В тот же день я уехал из города. До моего прошлогоднего озера было километров сорок по песчано-лесистому проселку, пустынному и диковатому. Стояла неважная для рыбалки погода — тихая, яркая и засушливая, но проселок был еще по-весеннему плотным и легким, и на опушках сосновых подлесков то и дело попадались колонии анемонов. Я остановился на своем прежнем месте. Тут сохранилось все в целости — обмелевший ровик и колышки для палатки, обуглившиеся рогульки для подвески котелка, голубая развеянная зола кострища, пологий травянистый спуск к озеру, заросший молодой «куриной слепотой», само озеро, кипящее по осокистым закрайкам, — наверное, нерестилась плотва.
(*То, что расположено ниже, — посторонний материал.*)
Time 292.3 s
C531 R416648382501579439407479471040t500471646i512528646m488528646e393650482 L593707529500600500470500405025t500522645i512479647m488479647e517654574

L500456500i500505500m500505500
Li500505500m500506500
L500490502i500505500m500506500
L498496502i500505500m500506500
Я привез с собой для прикорма два целлофановых мешка с пареным горохом и пшеницей, а за наживкой пошел на тот конец озера, — там я знал бабку Звукариху, одиноко жившую в километре от деревни Звукаревки. Изба ее сидела на самом берегу озера под нависью старых ракит, и на ее крылечном конике алели три большие звезды из фанеры, приколоченные одна над другой, неукорный знак живым о том, что Звукариха не дождалась с войны трех сыновей. Бабка кормила кур возле крыльца. Она успела загореть и обветриться с лица, огород, где я обычно добывал червей, был вскопан и разделен на грядки, и там уже выметывал третий лист огуречник и щетинился лук. Я стал спиной к фанерным звездам и поцеловал ее трижды — в щеки и в лоб, и она заплакала, а я достал из сумки и положил ей в фартук килограмм дрожжей: сколько раз просила привезти еще в прошлом году.